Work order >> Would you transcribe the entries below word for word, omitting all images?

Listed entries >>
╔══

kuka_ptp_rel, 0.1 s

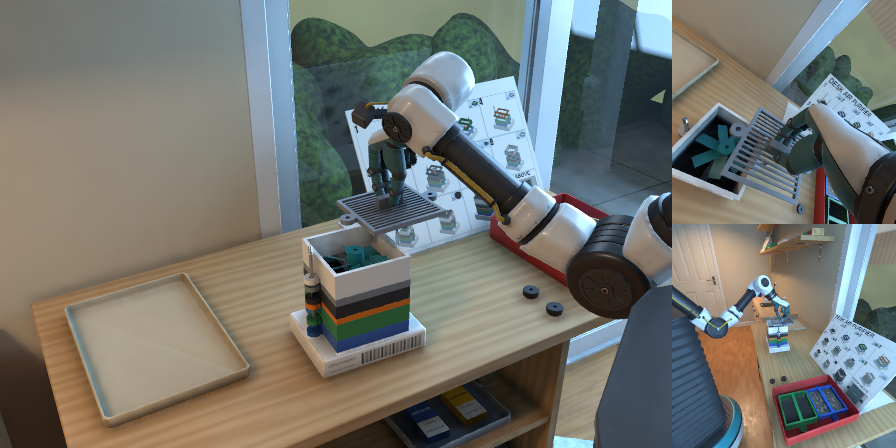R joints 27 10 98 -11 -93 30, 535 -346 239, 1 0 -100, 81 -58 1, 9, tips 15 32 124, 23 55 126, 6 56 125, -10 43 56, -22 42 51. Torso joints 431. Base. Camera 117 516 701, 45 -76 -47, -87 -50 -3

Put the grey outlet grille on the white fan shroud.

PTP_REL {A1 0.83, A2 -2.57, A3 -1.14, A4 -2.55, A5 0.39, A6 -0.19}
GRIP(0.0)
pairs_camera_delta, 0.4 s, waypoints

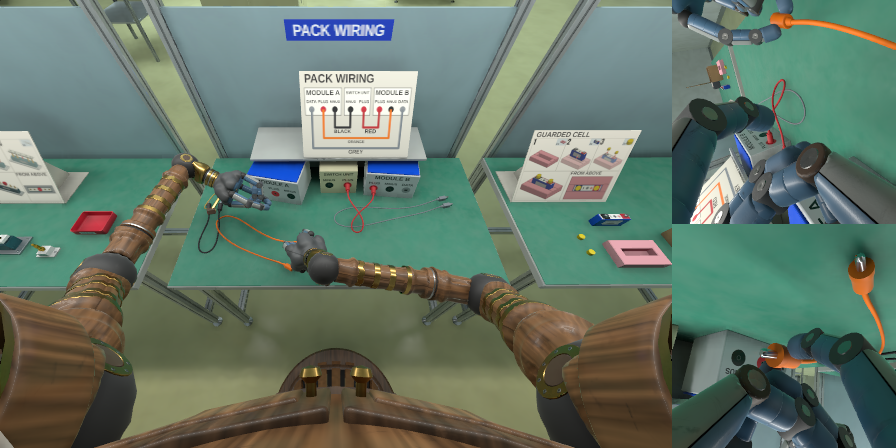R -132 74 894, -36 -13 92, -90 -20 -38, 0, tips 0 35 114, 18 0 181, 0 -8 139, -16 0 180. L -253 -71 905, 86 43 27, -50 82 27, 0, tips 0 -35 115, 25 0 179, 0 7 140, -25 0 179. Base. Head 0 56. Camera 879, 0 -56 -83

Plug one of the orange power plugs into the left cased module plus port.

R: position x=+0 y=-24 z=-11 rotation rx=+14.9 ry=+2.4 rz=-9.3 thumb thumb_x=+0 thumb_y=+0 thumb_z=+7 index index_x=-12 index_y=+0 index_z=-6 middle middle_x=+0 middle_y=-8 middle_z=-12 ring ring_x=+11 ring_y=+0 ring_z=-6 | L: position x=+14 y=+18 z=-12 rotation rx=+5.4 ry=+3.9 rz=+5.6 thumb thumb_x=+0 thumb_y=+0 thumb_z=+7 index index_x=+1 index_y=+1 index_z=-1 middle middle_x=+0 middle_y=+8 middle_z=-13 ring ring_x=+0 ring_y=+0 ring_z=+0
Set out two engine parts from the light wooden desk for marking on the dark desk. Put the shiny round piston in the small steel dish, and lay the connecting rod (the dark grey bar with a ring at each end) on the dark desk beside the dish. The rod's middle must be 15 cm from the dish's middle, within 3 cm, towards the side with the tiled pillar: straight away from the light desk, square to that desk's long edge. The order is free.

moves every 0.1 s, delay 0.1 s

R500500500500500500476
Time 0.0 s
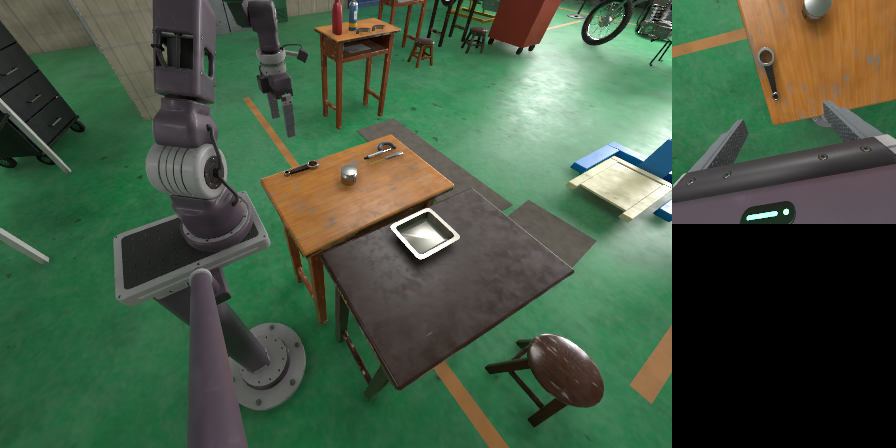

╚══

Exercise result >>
kuka_ptp_rel, 0.1 s

R joints 27 10 98 -11 -93 30, 535 -346 239, 1 0 -100, 81 -58 1, 9, tips 15 32 124, 23 55 126, 6 56 125, -10 43 56, -22 42 51. Torso joints 431. Base. Camera 117 516 701, 45 -76 -47, -87 -50 -3

Put the grey outlet grille on the white fan shroud.

PTP_REL {A1 0.83, A2 -2.57, A3 -1.14, A4 -2.55, A5 0.39, A6 -0.19}
GRIP(0.0)
pairs_camera_delta, 0.4 s, waypoints

R -132 74 894, -36 -13 92, -90 -20 -38, 0, tips 0 35 114, 18 0 181, 0 -8 139, -16 0 180. L -253 -71 905, 86 43 27, -50 82 27, 0, tips 0 -35 115, 25 0 179, 0 7 140, -25 0 179. Base. Head 0 56. Camera 879, 0 -56 -83

Plug one of the orange power plugs into the left cased module plus port.

R: position x=+0 y=-24 z=-11 rotation rx=+14.9 ry=+2.4 rz=-9.3 thumb thumb_x=+0 thumb_y=+0 thumb_z=+7 index index_x=-12 index_y=+0 index_z=-6 middle middle_x=+0 middle_y=-8 middle_z=-12 ring ring_x=+11 ring_y=+0 ring_z=-6 | L: position x=+14 y=+18 z=-12 rotation rx=+5.4 ry=+3.9 rz=+5.6 thumb thumb_x=+0 thumb_y=+0 thumb_z=+7 index index_x=+1 index_y=+1 index_z=-1 middle middle_x=+0 middle_y=+8 middle_z=-13 ring ring_x=+0 ring_y=+0 ring_z=+0
Set out two engine parts from the light wooden desk for marking on the dark desk. Put the shiny round piston in the small steel dish, and lay the connecting rod (the dark grey bar with a ring at each end) on the dark desk beside the dish. The rod's middle must be 15 cm from the dish's middle, within 3 cm, towards the side with the tiled pillar: straight away from the light desk, square to that desk's long edge. The order is free.

moves every 0.1 s, delay 0.1 s

R500500500500500500476
Time 0.0 s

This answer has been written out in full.